Renato Briganti, docente del dipartimento di diritto dell’Economia dell’Università “Federico II, sottolinea che “sebbene ad oggi la legislazione italiana non includa la categoria giuridica di bene comune, l’accoglimento del quesito referendario sull’acqua come bene comune da parte della Corte Costituzionale, e la sentenza della Corte di Cassazione del 14 febbraio 2011 sulla valle da pesca della laguna di Venezia, da ritenersi bene comune vale a dire, prescindendo dal titolo di proprietà, strumentalmente collegato agli interessi di tutti i cittadini, sono due precedenti giuridici utili per una riforma organica”. Un impianto di riforma già esiste, ed è stato curato da un gruppo di lavoro presieduto dal professore Stefano Rodotà. L’allarme lanciato nel corso dell’incontro richiama il rischio che beni come l’acqua, l’aria, le energie, la terra come produttrice di nutrimento vengano sempre più privatizzate. “Si utilizza strumentalmente la parola liberalizzazioni, ma in realtà si tratta di privatizzazioni – spiega il professor Briganti – come è avvenuto per le autostrade, di fatto consegnate alla gestione di pochi gruppi imprenditoriali per pochi spiccioli.”

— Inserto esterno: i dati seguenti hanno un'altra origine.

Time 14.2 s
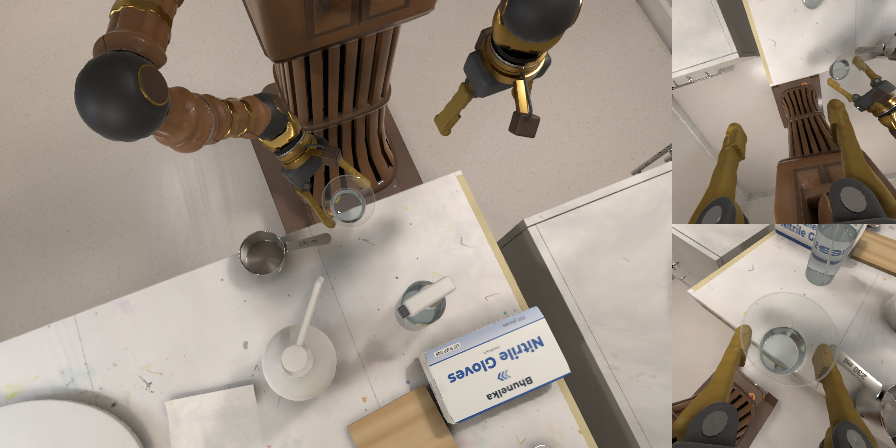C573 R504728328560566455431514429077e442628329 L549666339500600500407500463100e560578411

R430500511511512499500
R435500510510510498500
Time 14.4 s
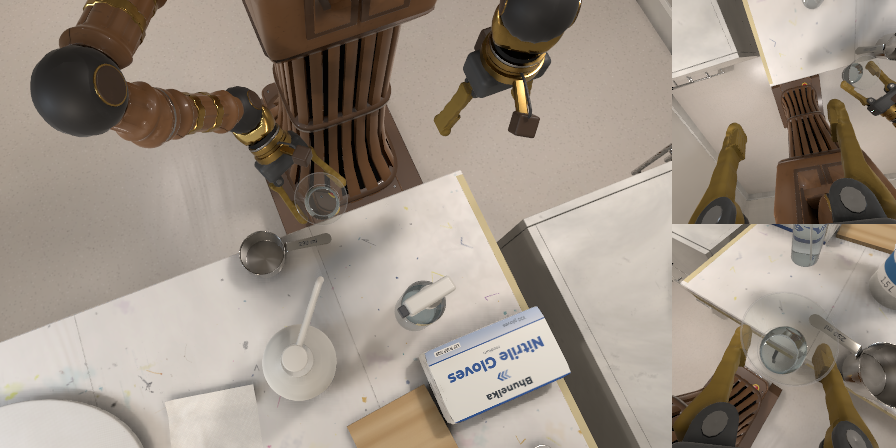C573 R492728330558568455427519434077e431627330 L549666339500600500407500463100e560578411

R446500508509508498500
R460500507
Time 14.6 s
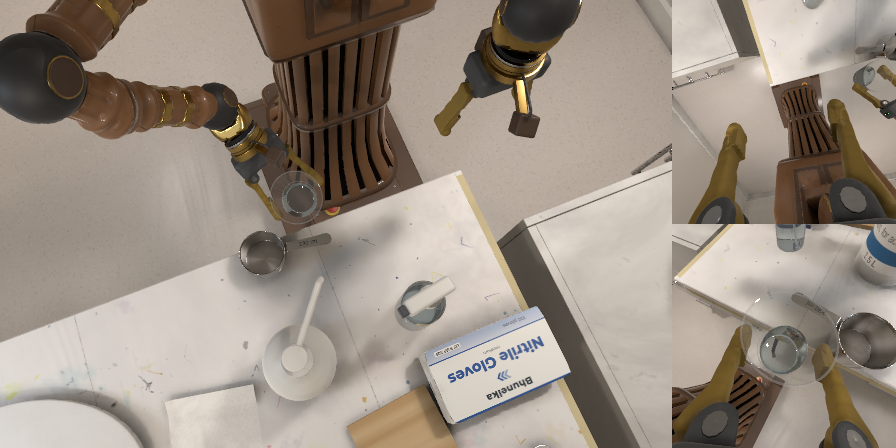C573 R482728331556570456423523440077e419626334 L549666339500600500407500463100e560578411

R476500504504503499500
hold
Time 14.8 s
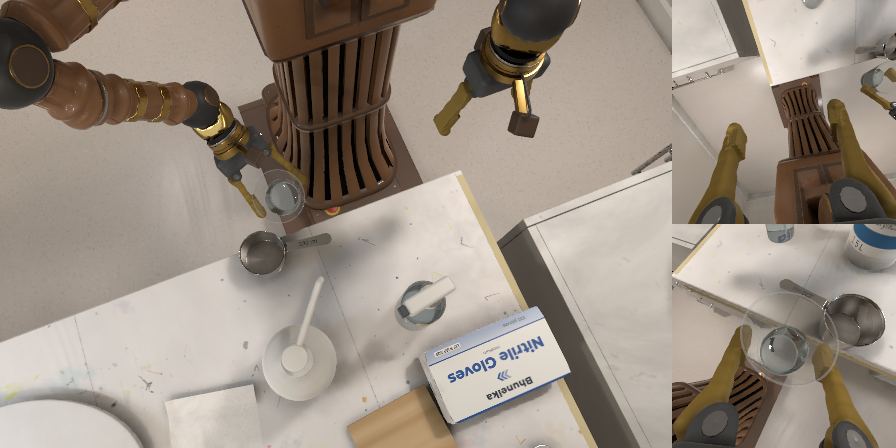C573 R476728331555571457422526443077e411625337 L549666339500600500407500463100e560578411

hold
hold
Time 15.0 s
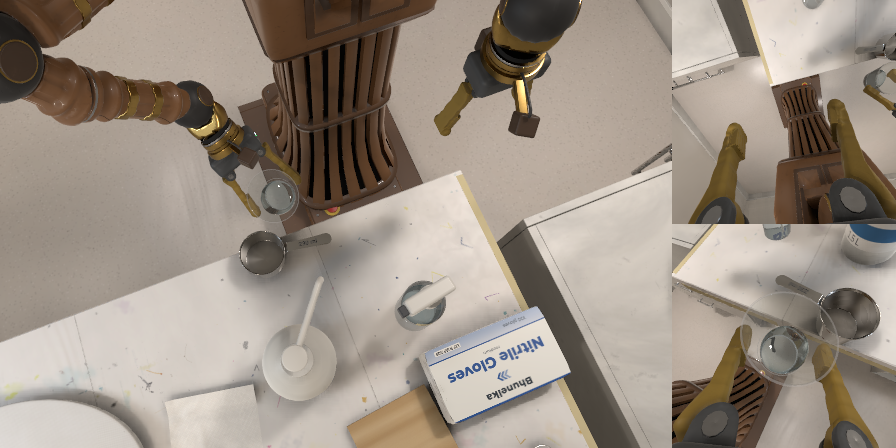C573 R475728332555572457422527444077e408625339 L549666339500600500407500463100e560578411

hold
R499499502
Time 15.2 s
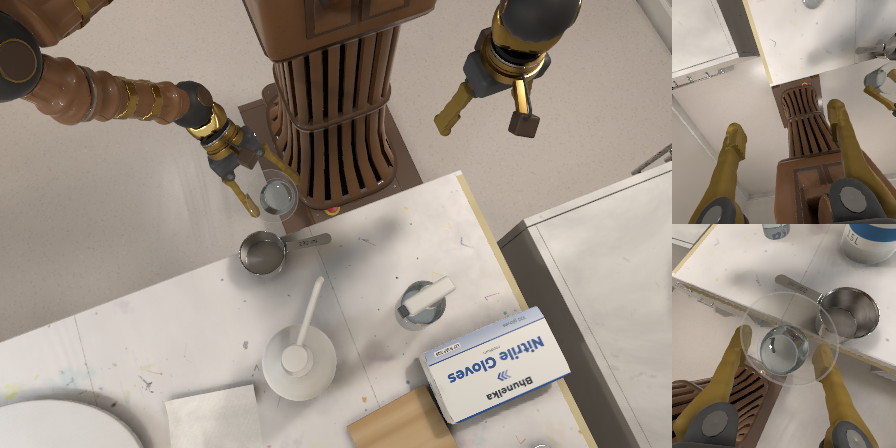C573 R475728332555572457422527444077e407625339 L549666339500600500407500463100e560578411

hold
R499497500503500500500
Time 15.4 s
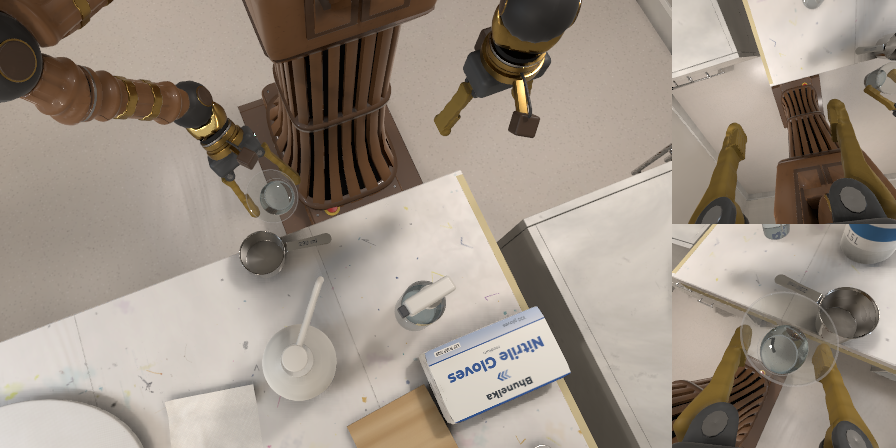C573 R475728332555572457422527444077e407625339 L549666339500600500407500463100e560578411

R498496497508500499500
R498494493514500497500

Diverso e più complesso da dirimere giuridicamente il discorso su “beni comuni immateriali” come la cultura e l’arte: ”Il Teatro Valle e l’ex Asilo Filangieri sono esempi di luoghi in cui le attività culturali e artistiche possono essere un arricchimento per tutta la cittadinanza, ma la loro definizione giuridica è ancora in via di definizione.”

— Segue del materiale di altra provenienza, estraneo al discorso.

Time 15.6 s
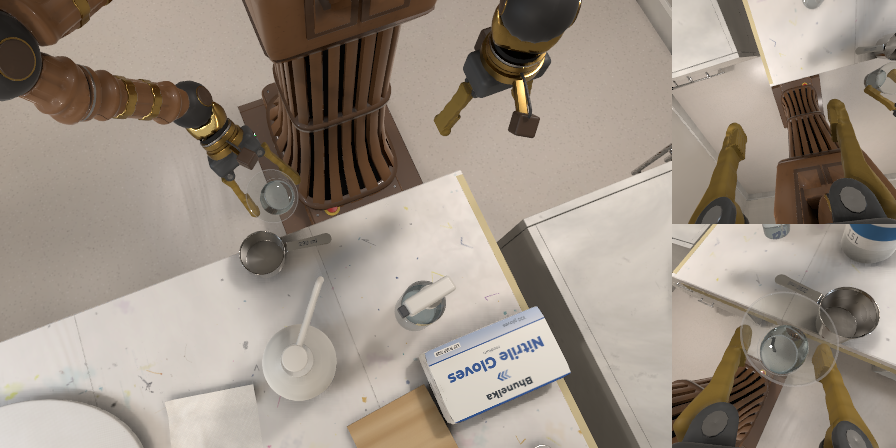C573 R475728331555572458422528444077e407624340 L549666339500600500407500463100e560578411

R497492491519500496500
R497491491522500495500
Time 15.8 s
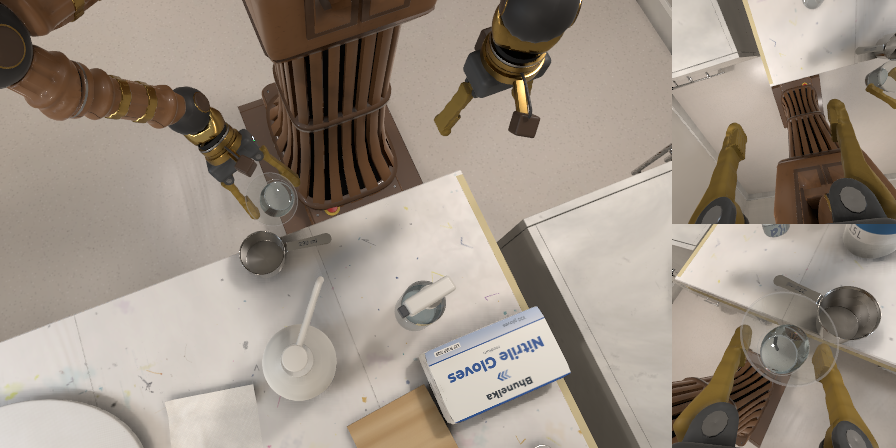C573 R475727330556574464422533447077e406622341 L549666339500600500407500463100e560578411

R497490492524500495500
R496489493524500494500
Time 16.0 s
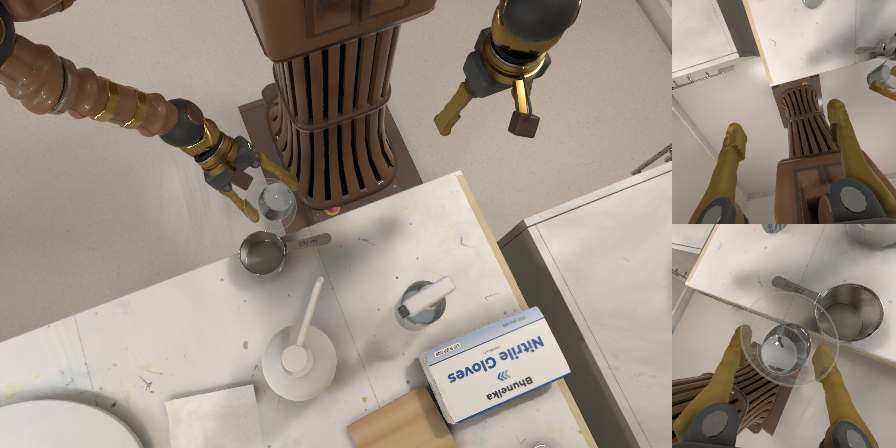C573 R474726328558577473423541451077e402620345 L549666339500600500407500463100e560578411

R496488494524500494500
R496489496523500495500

A livello internazionale esistono esempi di Costituzioni “aperte” ai beni comuni: la Costituzione della Bolivia inserisce la madre Terra coma principio, la cui funzione sociale è dare cibo e lavoro, l’Uruguay disciplina l’acqua tra i beni comuni. Tuttavia è diffuso nel mondo un sistema mercantile pericoloso: di fatto in molti Paesi le aziende che “pagano” sembrano aver acquisito anche il diritto di inquinare.

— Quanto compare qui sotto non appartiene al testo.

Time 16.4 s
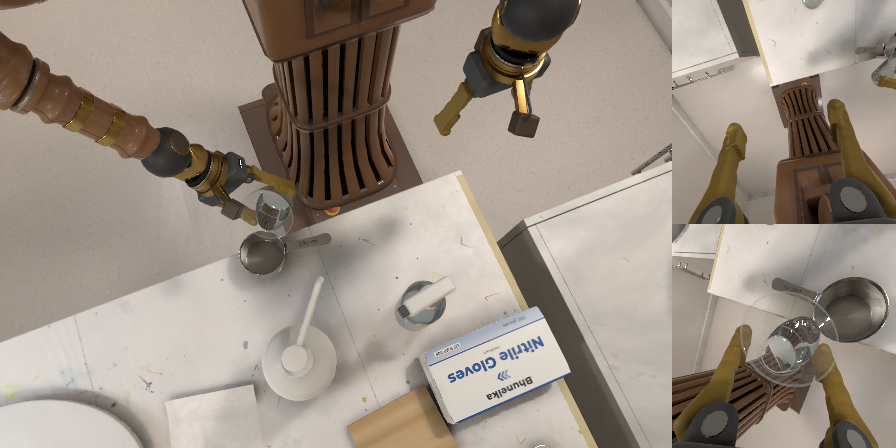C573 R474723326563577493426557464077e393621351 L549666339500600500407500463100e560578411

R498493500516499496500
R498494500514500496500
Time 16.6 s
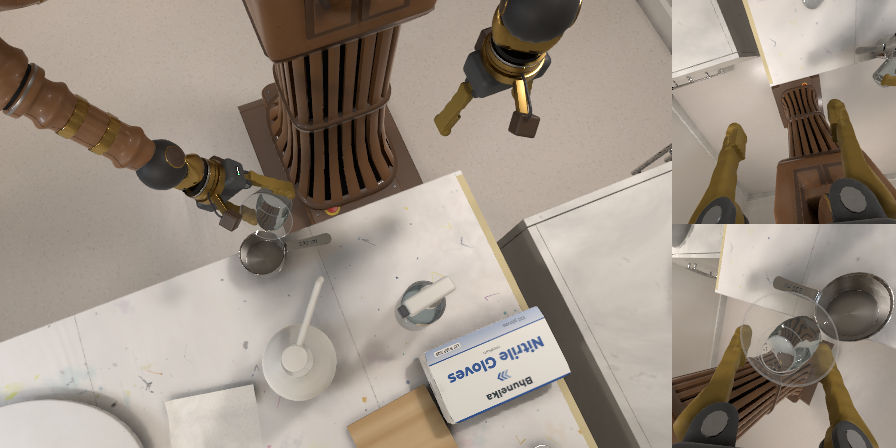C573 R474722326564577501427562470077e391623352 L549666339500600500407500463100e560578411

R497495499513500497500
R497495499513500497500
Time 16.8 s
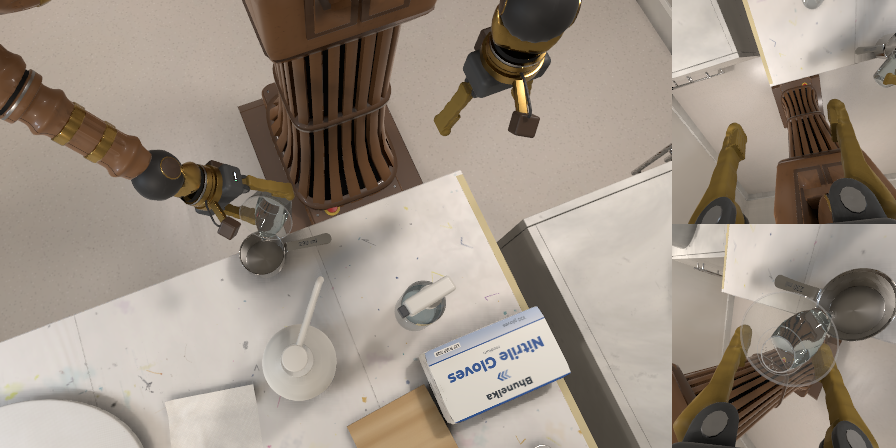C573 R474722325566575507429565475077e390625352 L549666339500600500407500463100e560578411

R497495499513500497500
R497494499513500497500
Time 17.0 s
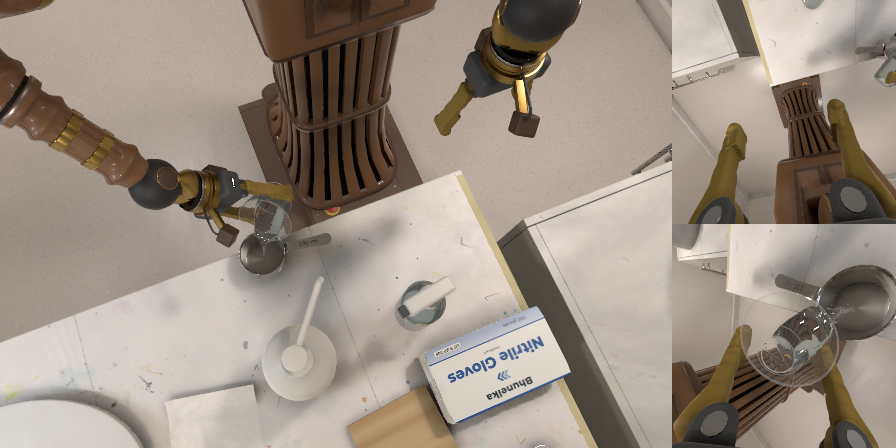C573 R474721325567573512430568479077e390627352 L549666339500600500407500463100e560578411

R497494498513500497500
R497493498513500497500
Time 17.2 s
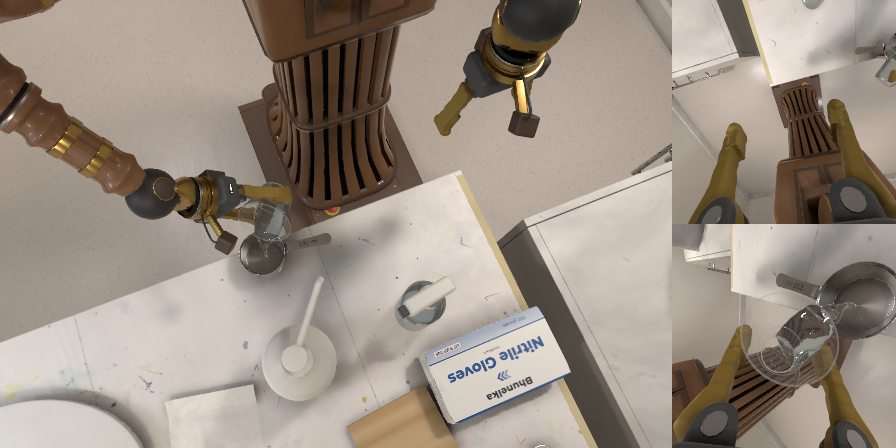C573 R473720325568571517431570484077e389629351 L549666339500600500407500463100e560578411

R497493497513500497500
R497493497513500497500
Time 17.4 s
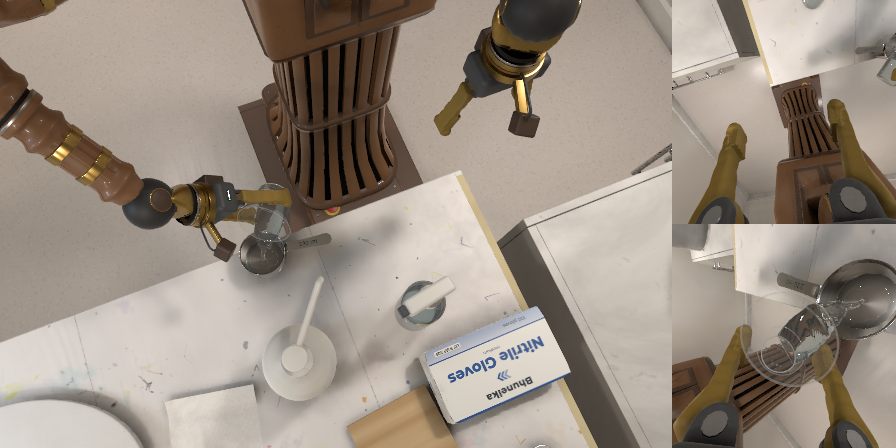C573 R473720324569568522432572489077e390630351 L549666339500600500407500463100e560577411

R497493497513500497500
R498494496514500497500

E sull’ambiente come bene comune è stato focalizzato l’intervento del dottor Giuseppe Comella, Associazione Internazionale Medici per l'Ambiente (I.S.D.E), I.N.T. Napoli, che ha denunciato “il notevole aumento della percentuale di tumori che colpiscono i cittadini del sud Italia e il grave inquinamento provocato dai rifiuti tossici industriali.” L’auspicio del dottor Comella è che la Regione Campania renda al più presto operativa la disposizione sul registro dei tumori.

Al seminario ha partecipato anche Peppe Pagano,della Cooperativa Sociale Agropoli, che ha raccontato l’esperienza della Nuova Cucina Organizzata (NCO),a San Cipriano D'Aversa: “Dopo un periodo iniziale di diffidenza i cittadini hanno fatto rete intorno alla nostra attività, e ora siamo una realtà radicata sul territorio.”